Okay, more details: there’s two identically-sized disks, 5 partitions each, and four of those are RAID-1’ed into four md devices, 0 to 3 (swap, /boot, /, /home). (Fifth is “BIOS boot” for GRUB’s second stage loader.)
The grub.cfg contains the following lines:
set root='mduuid/c35208cb3d5eb477ed4dad145decf0cb'
search --no-floppy --fs-uuid --set=root d6db4f8c-c03a-4948-b07f-52116b495cf2
The first ID corresponds to an MD device, ls /dev/disk/by-id:
lrwxrwxrwx 1 root root 9 May 1 20:08 md-uuid-c35208cb:3d5eb477:ed4dad14:5decf0cb -> ../../md1
The second ID corresponds to the filesystem inside the device, according to blkid:
/dev/md1: UUID="d6db4f8c-c03a-4948-b07f-52116b495cf2" BLOCK_SIZE="4096" TYPE="ext3"
(These results were obtained from a rescue system running on the machine.)
Now, on the GRUB shell, I can see the following:
grub> ls (mduuid/c35208cb3d5eb477ed4dad145decf0cb)/
error: unknown filesystem
grub> ls (mduuid/a404642c5311376de00e5317dbd699bd)/
lost+found/ boot/ home/ sys/ tmp/ srv/ media/ usr/ root/ lib64 [abbreviated because I don’t want to type it all]
grub> ls (md/2)/
lost+found/ boot/ home/ sys/ tmp/ srv/ media/ usr/ root/ lib64 [same as above]
grub> ls (md/1)/
error: unknown filesystem
Clearly GRUB has not completely forgotten how to read filesystems, it can show the contents of md/2 (which is /) without any issues, but for some reason md/1 is a problem.

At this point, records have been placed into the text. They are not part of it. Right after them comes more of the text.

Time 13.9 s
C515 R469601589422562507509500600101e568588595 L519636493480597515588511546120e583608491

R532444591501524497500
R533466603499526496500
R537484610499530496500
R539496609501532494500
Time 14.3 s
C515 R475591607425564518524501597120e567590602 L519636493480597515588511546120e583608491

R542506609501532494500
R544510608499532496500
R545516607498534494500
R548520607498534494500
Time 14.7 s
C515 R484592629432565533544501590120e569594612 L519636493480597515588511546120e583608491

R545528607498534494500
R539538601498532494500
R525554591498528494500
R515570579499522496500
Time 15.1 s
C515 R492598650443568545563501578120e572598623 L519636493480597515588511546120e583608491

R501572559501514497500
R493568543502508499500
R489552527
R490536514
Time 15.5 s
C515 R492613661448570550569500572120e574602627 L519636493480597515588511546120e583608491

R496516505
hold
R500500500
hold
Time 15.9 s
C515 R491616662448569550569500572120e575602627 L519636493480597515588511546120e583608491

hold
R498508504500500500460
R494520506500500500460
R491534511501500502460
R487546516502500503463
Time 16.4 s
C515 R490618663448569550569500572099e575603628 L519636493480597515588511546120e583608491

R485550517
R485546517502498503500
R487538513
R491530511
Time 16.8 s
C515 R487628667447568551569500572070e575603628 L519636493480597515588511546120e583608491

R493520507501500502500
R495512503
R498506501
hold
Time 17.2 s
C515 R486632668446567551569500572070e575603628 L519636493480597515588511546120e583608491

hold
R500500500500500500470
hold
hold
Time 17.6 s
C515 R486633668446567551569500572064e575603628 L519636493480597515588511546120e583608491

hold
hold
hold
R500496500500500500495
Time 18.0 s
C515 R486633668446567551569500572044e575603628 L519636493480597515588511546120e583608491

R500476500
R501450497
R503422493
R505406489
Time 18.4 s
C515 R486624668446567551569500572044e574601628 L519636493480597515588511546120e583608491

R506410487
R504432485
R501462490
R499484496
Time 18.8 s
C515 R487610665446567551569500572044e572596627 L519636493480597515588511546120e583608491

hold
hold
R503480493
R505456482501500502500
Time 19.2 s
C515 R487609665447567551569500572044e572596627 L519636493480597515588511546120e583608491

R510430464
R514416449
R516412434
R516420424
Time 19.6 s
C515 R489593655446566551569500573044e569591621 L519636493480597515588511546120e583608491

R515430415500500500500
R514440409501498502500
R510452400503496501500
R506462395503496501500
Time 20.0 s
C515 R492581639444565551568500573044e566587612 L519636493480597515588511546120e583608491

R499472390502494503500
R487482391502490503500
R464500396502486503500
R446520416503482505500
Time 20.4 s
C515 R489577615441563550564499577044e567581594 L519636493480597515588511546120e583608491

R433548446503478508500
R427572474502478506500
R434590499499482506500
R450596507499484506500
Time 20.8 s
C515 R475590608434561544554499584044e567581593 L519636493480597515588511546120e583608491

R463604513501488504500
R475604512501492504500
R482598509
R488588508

I can boot into the rescue system and mount the device md/1 without any problems. fsck.ext3 reports zero problems, even when forcing the check.
Also, as requested, I tried to find out what $root and $prefix are set to, and grub cuts off the output.
grub> $root
error: can't find command 'mduuid/c35208cb3d5eb'.
grub> $prefix
error: can't find command '(mduuid/c35208cb3d5e'.
I am also 99% confident that EFI is not a factor here; when putting the disks into a QEMU (a service offered by the DC operator), the system actually boots up, and running efibootmgr basically refuses to do anything, as if the system was not booted via EFI.